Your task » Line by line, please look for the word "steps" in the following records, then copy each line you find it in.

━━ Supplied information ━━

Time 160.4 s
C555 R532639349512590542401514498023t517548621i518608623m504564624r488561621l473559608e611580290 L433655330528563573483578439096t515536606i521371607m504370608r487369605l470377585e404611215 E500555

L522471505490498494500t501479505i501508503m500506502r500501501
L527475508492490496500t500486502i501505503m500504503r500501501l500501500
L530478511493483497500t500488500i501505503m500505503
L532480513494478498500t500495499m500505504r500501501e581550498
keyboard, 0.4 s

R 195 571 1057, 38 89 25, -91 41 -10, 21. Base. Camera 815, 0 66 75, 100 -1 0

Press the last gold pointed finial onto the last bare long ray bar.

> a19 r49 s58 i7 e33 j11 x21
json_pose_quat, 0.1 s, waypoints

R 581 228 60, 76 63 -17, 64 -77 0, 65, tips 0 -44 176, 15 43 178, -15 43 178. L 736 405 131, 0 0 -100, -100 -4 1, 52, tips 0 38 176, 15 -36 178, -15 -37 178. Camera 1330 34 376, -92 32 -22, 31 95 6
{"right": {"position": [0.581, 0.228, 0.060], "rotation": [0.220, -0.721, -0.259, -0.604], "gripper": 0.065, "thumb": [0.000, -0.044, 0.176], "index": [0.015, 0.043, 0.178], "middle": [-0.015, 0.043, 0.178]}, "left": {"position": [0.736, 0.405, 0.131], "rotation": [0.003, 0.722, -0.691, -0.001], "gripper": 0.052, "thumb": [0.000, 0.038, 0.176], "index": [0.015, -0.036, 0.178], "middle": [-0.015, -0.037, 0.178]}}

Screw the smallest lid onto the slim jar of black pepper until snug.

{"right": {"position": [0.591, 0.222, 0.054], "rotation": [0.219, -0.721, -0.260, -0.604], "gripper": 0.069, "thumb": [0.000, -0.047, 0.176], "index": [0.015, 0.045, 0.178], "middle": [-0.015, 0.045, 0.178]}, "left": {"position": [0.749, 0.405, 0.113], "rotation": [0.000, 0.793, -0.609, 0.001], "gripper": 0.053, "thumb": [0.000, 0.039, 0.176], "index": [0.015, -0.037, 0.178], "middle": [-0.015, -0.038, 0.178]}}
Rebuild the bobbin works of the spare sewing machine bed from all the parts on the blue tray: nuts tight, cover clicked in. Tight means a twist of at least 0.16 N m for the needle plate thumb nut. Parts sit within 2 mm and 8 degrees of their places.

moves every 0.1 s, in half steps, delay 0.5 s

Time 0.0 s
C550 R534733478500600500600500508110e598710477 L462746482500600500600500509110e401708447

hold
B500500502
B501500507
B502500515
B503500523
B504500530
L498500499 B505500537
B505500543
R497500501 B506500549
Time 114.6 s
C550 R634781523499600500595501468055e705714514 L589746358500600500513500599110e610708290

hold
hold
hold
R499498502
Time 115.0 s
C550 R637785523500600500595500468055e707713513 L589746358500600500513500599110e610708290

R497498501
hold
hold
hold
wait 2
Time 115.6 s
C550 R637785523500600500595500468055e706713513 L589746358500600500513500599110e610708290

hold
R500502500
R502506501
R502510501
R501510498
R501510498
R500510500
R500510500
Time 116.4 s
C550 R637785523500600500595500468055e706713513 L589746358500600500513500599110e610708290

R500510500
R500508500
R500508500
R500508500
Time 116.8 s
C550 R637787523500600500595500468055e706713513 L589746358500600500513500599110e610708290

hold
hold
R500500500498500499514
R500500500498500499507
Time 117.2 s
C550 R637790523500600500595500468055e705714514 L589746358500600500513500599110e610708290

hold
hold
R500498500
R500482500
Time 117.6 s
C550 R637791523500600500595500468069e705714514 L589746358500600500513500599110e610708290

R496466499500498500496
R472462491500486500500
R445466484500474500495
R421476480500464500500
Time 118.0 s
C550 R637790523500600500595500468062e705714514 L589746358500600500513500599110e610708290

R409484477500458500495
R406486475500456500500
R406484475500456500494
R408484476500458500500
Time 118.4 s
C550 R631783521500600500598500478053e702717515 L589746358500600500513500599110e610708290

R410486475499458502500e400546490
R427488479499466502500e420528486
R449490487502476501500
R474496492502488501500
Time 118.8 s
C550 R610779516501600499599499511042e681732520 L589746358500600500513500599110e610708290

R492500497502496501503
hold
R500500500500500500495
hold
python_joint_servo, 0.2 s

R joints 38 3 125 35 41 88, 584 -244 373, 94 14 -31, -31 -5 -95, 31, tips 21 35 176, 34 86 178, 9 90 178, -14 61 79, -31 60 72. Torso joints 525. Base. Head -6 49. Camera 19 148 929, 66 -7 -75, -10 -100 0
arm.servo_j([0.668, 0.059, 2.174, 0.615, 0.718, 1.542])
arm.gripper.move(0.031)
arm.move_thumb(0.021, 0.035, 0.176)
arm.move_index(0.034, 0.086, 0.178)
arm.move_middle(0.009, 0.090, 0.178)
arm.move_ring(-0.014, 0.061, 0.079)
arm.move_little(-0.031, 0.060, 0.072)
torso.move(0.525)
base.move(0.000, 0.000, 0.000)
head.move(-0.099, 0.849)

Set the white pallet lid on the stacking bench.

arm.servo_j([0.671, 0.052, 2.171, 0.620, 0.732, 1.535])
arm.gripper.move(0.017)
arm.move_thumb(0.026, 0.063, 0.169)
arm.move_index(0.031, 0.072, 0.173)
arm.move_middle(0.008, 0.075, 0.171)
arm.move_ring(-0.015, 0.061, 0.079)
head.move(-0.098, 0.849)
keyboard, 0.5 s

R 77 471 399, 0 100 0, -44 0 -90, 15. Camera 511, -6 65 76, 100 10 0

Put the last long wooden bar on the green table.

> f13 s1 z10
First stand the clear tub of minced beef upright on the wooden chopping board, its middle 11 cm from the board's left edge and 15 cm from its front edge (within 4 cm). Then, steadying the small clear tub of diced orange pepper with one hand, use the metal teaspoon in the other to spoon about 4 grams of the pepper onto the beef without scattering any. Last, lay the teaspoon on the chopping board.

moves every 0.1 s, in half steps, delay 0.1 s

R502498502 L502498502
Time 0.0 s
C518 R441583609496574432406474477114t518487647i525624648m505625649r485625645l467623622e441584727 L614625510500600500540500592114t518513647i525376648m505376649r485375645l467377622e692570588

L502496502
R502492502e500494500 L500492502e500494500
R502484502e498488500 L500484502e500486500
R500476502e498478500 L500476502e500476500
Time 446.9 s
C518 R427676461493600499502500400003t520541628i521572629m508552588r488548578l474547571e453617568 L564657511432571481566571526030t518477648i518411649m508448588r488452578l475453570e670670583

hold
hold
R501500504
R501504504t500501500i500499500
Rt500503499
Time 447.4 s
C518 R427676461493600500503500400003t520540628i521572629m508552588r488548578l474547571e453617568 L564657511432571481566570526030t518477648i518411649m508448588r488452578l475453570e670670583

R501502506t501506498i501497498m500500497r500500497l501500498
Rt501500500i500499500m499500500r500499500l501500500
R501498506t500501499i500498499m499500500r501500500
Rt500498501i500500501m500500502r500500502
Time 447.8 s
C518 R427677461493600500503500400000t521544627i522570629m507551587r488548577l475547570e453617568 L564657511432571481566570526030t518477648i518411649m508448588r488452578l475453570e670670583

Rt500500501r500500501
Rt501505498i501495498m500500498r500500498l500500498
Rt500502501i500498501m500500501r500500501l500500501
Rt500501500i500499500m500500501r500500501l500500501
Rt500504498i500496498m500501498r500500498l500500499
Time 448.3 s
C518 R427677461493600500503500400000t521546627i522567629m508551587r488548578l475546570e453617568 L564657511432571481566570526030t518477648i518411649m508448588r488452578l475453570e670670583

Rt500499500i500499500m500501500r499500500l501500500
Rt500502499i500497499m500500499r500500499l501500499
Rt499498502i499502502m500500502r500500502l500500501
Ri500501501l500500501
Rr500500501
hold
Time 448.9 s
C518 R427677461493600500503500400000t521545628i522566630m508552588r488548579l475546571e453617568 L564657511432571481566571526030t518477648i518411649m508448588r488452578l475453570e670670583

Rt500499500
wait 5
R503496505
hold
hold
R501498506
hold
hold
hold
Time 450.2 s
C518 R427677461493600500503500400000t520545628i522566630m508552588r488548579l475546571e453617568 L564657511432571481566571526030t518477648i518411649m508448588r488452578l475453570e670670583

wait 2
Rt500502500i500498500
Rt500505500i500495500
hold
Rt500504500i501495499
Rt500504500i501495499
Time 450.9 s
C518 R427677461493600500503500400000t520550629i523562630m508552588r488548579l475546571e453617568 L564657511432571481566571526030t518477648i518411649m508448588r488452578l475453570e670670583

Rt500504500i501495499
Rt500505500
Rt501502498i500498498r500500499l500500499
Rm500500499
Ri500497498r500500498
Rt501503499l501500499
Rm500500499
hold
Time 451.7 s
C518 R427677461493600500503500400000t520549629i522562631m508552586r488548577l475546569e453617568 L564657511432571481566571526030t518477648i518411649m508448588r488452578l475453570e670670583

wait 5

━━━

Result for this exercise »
moves every 0.1 s, in half steps, delay 0.5 s
moves every 0.1 s, in half steps, delay 0.1 s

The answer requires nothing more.